When this happens, AP teachers are placed in a difficult position. They must choose between teaching the course in a way that covers the material necessary to pass the exam or using up as much class time as necessary for remedial material. If they choose the latter they cheat those students who are prepared to take the course, if they choose the former they must leave some students hopelessly befuddled. Faced with this Scylla and Charybdis, the only sure outcome is unhappiness all around. Schools that screen students carefully before allowing them to take AP courses are the only ones that make full use of the considerable resources required to teach advanced courses.
PUP: And now to one of the hot-button issues in contemporary education policy — Value-Added Models of teacher evaluation. In the book you provide real evidence that this system simply doesn’t work as it stands now. Can you explain this a bit further?
HW: Evaluating a professional’s competence is a task that has a long and rocky history. Many people have worked on this in the past, and many more are working on it right now. Why don’t we learn from what is done with other professionals? How are lawyers or doctors evaluated? I suspect that if patient outcome was the principal datum in physician evaluation we would see many more dermatologists and far fewer oncologists. While it is obvious in medicine that the success of a physician is crucially dependent on the overall health of the patient, proponents of Value-Added Models seem to believe that a teacher can be evaluated without regard to the students’ initial ability. There is this mistaken belief that somehow the magic of statistics can make equal things that are not. It can’t.
PUP: You speak highly of computer adaptive testing in Uneducated Guesses, what is that exactly?
HW:To be efficient a test should be aimed at the ability of the examinee. It makes no sense to ask calculus questions of 3rd graders. Mass-administered tests have to have questions that span the range of ability of the examinees. This means that there will be questions that are inappropriately difficult for some people and inappropriately easy for others. A computer adaptive test, a CAT, fixes this. It asks the examinee a question of middling difficulty. If the examinee gets it right it asks a more difficult one. If the examinee gets it wrong it asks an easier one. In this way it can quickly zero in on the appropriate level. In practice we have found that a CAT only needs about half as many questions as a paper & pencil test to arrive at a score of comparable accuracy. For some purposes this is a significant saving.
PUP: Computer adaptive tests seem like the way to go, so why do you think institutions are not adopting the method?
HW: They are expensive to implement because they require a large pool of items to be included that have all been pre-calibrated. Such a system can be done by a large commercial testing organization (e.g. ETS, the US military, the College Board, ACT) but it is nigh onto impossible for a classroom teacher.

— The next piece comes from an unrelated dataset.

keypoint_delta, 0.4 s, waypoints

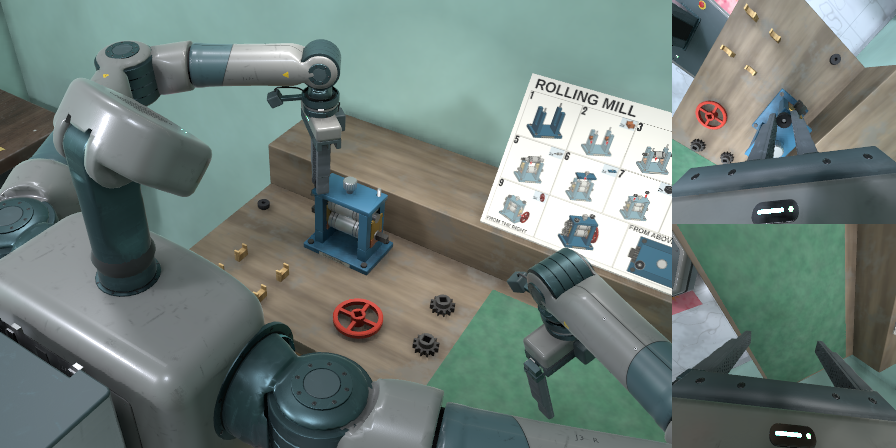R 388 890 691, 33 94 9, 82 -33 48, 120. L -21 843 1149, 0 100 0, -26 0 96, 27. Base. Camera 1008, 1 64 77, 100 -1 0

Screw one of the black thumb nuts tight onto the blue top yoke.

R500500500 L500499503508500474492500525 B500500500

PUP: What do you believe is the largest misconception about the school system in the United States?
HW: That it can work miracles without the full cooperation of parents and without a lot of money.
To discuss this we must use the right words. We must distinguish between education and schooling. The former takes place 24 hours a day and for most of that time is determined by the home, the community, the church, and the school. The latter takes place for six hours a day, 5 days a week, 30 weeks a year. To have an effective education system, all of the components must work together toward common goals. To leave it to teachers whose schools are too often so short of resources that they, the teachers, end up having to buy classroom supplies from their own funds, is a recipe for failure.